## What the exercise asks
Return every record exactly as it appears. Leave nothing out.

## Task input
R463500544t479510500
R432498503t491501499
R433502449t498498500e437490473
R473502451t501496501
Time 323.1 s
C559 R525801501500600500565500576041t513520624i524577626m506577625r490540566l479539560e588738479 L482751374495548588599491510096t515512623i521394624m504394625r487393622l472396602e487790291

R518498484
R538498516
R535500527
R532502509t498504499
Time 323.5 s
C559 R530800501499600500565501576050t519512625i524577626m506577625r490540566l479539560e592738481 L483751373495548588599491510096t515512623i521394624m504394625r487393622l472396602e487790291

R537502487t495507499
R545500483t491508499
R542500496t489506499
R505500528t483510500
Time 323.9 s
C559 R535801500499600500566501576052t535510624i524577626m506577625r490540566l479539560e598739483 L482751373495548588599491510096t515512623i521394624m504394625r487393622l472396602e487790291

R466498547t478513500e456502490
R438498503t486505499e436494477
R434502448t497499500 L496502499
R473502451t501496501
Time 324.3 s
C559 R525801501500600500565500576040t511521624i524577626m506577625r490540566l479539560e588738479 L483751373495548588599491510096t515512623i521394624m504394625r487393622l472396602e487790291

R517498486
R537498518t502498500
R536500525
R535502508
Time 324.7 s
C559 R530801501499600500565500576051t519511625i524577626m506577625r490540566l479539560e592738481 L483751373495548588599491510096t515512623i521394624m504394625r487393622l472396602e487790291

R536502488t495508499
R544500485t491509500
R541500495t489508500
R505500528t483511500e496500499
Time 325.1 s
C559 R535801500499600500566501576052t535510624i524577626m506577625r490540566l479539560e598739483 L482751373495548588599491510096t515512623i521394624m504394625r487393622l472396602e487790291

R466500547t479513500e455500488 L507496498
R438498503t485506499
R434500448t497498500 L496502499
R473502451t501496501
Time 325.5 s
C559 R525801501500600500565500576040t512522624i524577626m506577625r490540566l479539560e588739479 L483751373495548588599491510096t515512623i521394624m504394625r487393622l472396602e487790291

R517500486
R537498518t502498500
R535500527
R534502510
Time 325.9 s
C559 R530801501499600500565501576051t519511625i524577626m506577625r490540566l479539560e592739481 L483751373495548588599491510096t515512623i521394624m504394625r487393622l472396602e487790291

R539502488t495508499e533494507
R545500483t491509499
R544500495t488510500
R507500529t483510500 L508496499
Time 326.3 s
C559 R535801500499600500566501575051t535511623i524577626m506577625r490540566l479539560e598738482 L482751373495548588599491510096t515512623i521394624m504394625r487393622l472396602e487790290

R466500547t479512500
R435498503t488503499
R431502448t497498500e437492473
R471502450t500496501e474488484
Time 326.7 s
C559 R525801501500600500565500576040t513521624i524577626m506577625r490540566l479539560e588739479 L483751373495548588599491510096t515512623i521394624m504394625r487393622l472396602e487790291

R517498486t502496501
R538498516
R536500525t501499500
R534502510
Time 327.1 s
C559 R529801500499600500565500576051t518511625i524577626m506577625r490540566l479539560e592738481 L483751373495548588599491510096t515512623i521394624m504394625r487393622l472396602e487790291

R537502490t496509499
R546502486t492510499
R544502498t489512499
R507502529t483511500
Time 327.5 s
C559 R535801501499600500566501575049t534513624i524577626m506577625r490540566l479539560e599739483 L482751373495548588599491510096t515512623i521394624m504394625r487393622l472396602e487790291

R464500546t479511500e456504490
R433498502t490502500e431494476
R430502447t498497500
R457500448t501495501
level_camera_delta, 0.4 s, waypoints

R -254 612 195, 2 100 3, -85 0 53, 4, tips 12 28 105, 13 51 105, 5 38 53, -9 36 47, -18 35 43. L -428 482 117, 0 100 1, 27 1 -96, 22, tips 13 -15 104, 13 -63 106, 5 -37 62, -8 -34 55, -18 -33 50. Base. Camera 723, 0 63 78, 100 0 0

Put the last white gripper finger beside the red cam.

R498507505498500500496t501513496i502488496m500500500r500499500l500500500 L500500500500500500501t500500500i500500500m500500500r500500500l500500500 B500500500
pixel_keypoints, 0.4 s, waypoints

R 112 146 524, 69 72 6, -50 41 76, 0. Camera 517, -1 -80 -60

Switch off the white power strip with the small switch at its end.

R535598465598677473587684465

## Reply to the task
R463500544t479510500
R432498503t491501499
R433502449t498498500e437490473
R473502451t501496501
Time 323.1 s
C559 R525801501500600500565500576041t513520624i524577626m506577625r490540566l479539560e588738479 L482751374495548588599491510096t515512623i521394624m504394625r487393622l472396602e487790291

R518498484
R538498516
R535500527
R532502509t498504499
Time 323.5 s
C559 R530800501499600500565501576050t519512625i524577626m506577625r490540566l479539560e592738481 L483751373495548588599491510096t515512623i521394624m504394625r487393622l472396602e487790291

R537502487t495507499
R545500483t491508499
R542500496t489506499
R505500528t483510500
Time 323.9 s
C559 R535801500499600500566501576052t535510624i524577626m506577625r490540566l479539560e598739483 L482751373495548588599491510096t515512623i521394624m504394625r487393622l472396602e487790291

R466498547t478513500e456502490
R438498503t486505499e436494477
R434502448t497499500 L496502499
R473502451t501496501
Time 324.3 s
C559 R525801501500600500565500576040t511521624i524577626m506577625r490540566l479539560e588738479 L483751373495548588599491510096t515512623i521394624m504394625r487393622l472396602e487790291

R517498486
R537498518t502498500
R536500525
R535502508
Time 324.7 s
C559 R530801501499600500565500576051t519511625i524577626m506577625r490540566l479539560e592738481 L483751373495548588599491510096t515512623i521394624m504394625r487393622l472396602e487790291

R536502488t495508499
R544500485t491509500
R541500495t489508500
R505500528t483511500e496500499
Time 325.1 s
C559 R535801500499600500566501576052t535510624i524577626m506577625r490540566l479539560e598739483 L482751373495548588599491510096t515512623i521394624m504394625r487393622l472396602e487790291

R466500547t479513500e455500488 L507496498
R438498503t485506499
R434500448t497498500 L496502499
R473502451t501496501
Time 325.5 s
C559 R525801501500600500565500576040t512522624i524577626m506577625r490540566l479539560e588739479 L483751373495548588599491510096t515512623i521394624m504394625r487393622l472396602e487790291

R517500486
R537498518t502498500
R535500527
R534502510
Time 325.9 s
C559 R530801501499600500565501576051t519511625i524577626m506577625r490540566l479539560e592739481 L483751373495548588599491510096t515512623i521394624m504394625r487393622l472396602e487790291

R539502488t495508499e533494507
R545500483t491509499
R544500495t488510500
R507500529t483510500 L508496499
Time 326.3 s
C559 R535801500499600500566501575051t535511623i524577626m506577625r490540566l479539560e598738482 L482751373495548588599491510096t515512623i521394624m504394625r487393622l472396602e487790290

R466500547t479512500
R435498503t488503499
R431502448t497498500e437492473
R471502450t500496501e474488484
Time 326.7 s
C559 R525801501500600500565500576040t513521624i524577626m506577625r490540566l479539560e588739479 L483751373495548588599491510096t515512623i521394624m504394625r487393622l472396602e487790291

R517498486t502496501
R538498516
R536500525t501499500
R534502510
Time 327.1 s
C559 R529801500499600500565500576051t518511625i524577626m506577625r490540566l479539560e592738481 L483751373495548588599491510096t515512623i521394624m504394625r487393622l472396602e487790291

R537502490t496509499
R546502486t492510499
R544502498t489512499
R507502529t483511500
Time 327.5 s
C559 R535801501499600500566501575049t534513624i524577626m506577625r490540566l479539560e599739483 L482751373495548588599491510096t515512623i521394624m504394625r487393622l472396602e487790291

R464500546t479511500e456504490
R433498502t490502500e431494476
R430502447t498497500
R457500448t501495501
level_camera_delta, 0.4 s, waypoints

R -254 612 195, 2 100 3, -85 0 53, 4, tips 12 28 105, 13 51 105, 5 38 53, -9 36 47, -18 35 43. L -428 482 117, 0 100 1, 27 1 -96, 22, tips 13 -15 104, 13 -63 106, 5 -37 62, -8 -34 55, -18 -33 50. Base. Camera 723, 0 63 78, 100 0 0

Put the last white gripper finger beside the red cam.

R498507505498500500496t501513496i502488496m500500500r500499500l500500500 L500500500500500500501t500500500i500500500m500500500r500500500l500500500 B500500500
pixel_keypoints, 0.4 s, waypoints

R 112 146 524, 69 72 6, -50 41 76, 0. Camera 517, -1 -80 -60

Switch off the white power strip with the small switch at its end.

R535598465598677473587684465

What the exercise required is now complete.